Moja żona kilka lat temu leczyła się na bezsenność. Lekarz przepisał jej leki, po których co prawda lepiej spała, ale mocno się od nich uzależniła, bierze coraz większe dawki, nie może ich sama odstawić, bo źle się czuje. Teraz lekarz zaleca jej detoks i terapię, ale żona bardzo się tego boi. Leki pomagają jej też na lęk i niepokój związany z kłopotami i stresem w pracy, więc obawia się funkcjonowania bez nich. Żona ma dopiero 50 lat i wiem, że potrzebuje pomocy. Czy ciężko wychodzi się z uzależnienia od leków? Na czym polega takie leczenie? – pyta Grzegorz
Na pytania Czytelników odpowiada dr n. med. Sławomir Wolniak, specjalista psychiatra, ordynator Kliniki Wolmed w Dubiu k. Bełchatowa.
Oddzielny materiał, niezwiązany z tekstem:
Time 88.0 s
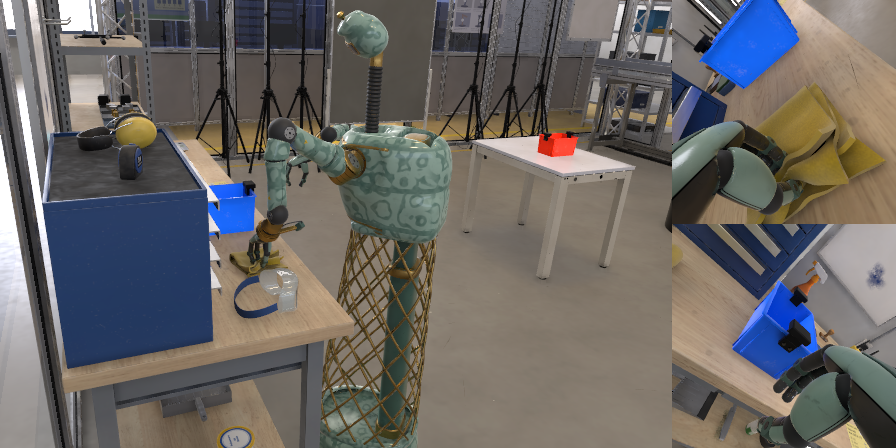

Z Pana opisu wynika, że bezsenność żony mogła być spowodowana problemami w pracy, długotrwałym i narastającym stresem. Jednocześnie z lekami nasennymi żona była powinna rozpocząć psychoterapię, by nauczyć się radzić sobie w niepokojących sytuacjach. Leki mogła bowiem przyjmować od 2 do 4 tygodni, a jeśli ciągnęło się to miesiącami, czy wręcz latami, dawki musiały się zwiększać, by osiągnąć oczekiwany efekt. Teraz rzeczywiście wskazany jest detoks polekowy, ale i terapia. A czym jest uzależnienie od leków? To stan charakteryzujący się przymusem psychicznym oraz fizycznym zażywania danego farmaceutyku. Uzależnienie wywołuje zmiany w zachowaniu człowieka, który inaczej postrzega świat i bliskie mu osoby. Leki dają mu oczekiwany efekt psychiczny lub fizyczny, a niedostarczenie ich organizmowi powoduje nieprzyjemne, bądź wręcz bolesne doznania. Nadużywanie leków wywołuje skutki uboczne, do których należą m.in.: bezsenność, drażliwość, nerwowość, nerwobóle, czy apatia. Celem ich uniknięcia jest przyjmowanie większych dawek, co z kolei zwiększa prawdopodobieństwo przedawkowania i wystąpienia działań niepożądanych. A należą do nich m.in.: senność, zaburzenia koordynacji ruchowej ciała, amnezja następcza, osłabienie świadomości, niewyraźna mowa, zaburzenia akomodacji – widzenia przedmiotów znajdujących się w różnych odległościach, osłabienie siły mięśni. Leki najpierw uzależniają psychicznie, później fizycznie. Uzależnienie somatyczne może na tyle zmienić funkcjonowanie organizmu, że przy nagłym odstawieniu farmaceutyków dochodzi do zmiany pracy narządów wewnętrznych, wśród których są zaburzenia ciśnienia krwi, oddychania, czynności serca oraz pracy układu pokarmowego.
Oczyszczenie organizmu rozpoczyna detoksykacja, której celem jest usunięcie z niego szkodliwych substancji – toksyn, wywołujących objawy tzw. zatrucia. Detoks pozwala też zmniejszyć ryzyko i złagodzić symptomy zespołu abstynencyjnego. Istotą oczyszczenia organizmu jest podawanie płynów infuzyjnych, witamin, krystaloidów, leków oraz uzupełnianie poziomu elektrolitów. Detoksykacja polekowa trwa minimum 10 dni, a długość jej trwania zależy od dawek przyjmowanych leków oraz długości trwania uzależnienia. Wskazane jest też, aby detoksykacja odbywała się pod kontrolą lekarza i pielęgniarki. Lekarz może też zdecydować o podawaniu leków z innych grup, które będą pomocne w zapobieganiu wpływu różnych szkodliwych substancji na mózg oraz w łagodzeniu objawów odstawiennych i powstrzymaniu nawrotów. Po zakończeniu detoksu pacjent powinien znaleźć się pod stałą opieką terapeuty uzależnień, by poddać się terapii. Podczas sesji dowie się, jak zmienić niezdrowe wzorce myślenia i zachowania, wspólnie z terapeutą opracuje strategię radzenia sobie z chęcią powrotu do nałogu. Terapia może mieć formę sesji indywidualnych, grupowych oraz rodzinnych.